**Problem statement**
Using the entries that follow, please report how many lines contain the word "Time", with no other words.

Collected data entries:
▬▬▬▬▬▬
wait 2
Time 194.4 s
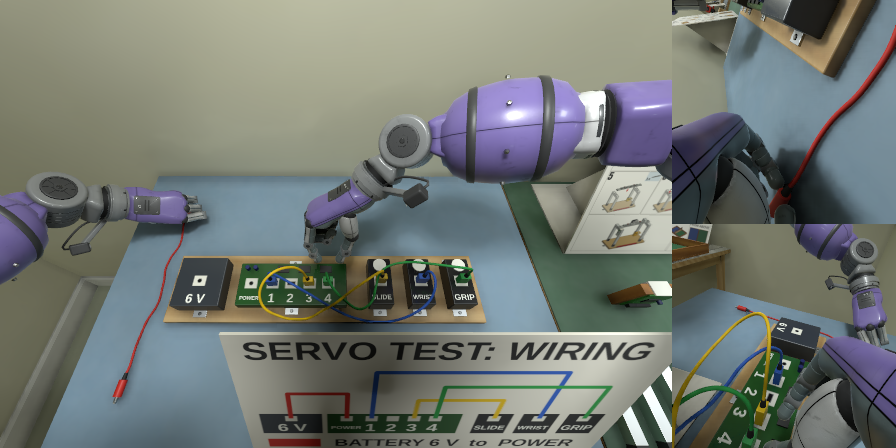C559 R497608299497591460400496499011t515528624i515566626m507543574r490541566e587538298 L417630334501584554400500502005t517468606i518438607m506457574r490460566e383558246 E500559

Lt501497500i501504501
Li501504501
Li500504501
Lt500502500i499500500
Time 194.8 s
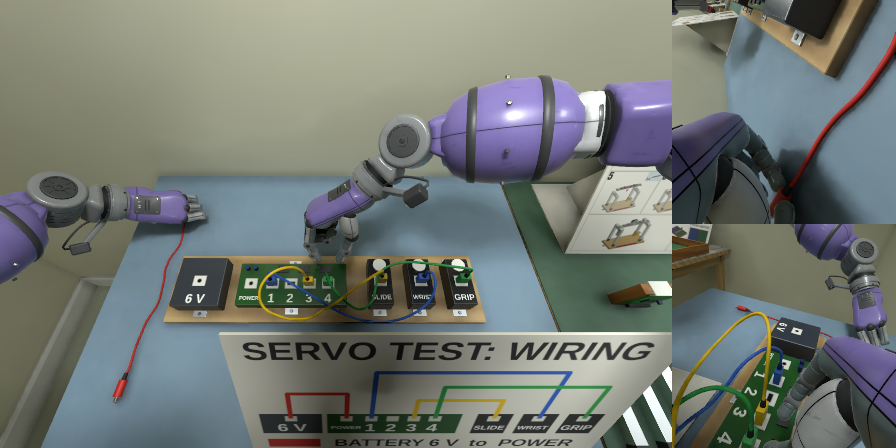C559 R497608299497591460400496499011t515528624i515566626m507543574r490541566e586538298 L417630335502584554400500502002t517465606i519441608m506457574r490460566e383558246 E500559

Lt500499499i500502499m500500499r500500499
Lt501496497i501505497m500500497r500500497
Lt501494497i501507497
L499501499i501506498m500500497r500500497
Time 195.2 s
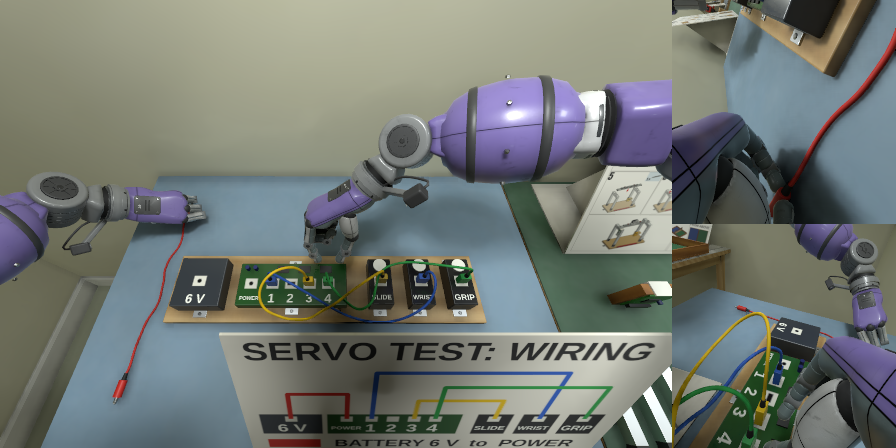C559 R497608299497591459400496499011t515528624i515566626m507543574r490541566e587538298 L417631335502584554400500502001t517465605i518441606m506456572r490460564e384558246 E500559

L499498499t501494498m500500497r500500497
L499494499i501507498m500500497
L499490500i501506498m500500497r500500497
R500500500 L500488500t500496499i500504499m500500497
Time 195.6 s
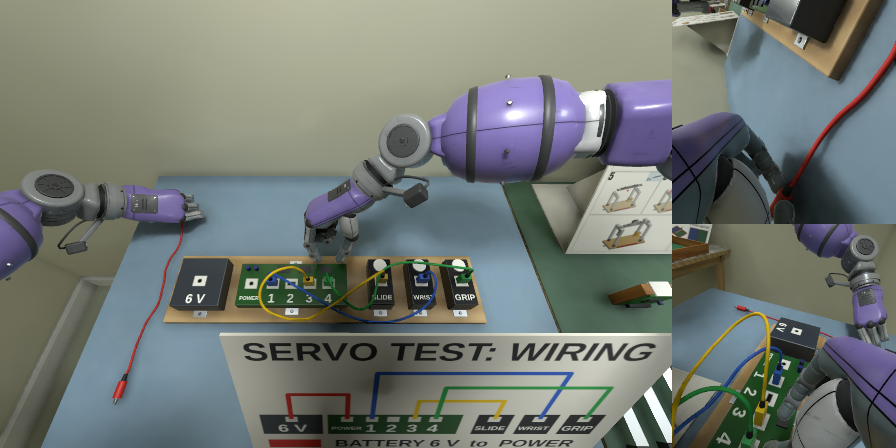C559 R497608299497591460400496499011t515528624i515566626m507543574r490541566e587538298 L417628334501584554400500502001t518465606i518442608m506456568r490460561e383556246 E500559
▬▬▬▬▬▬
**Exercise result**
4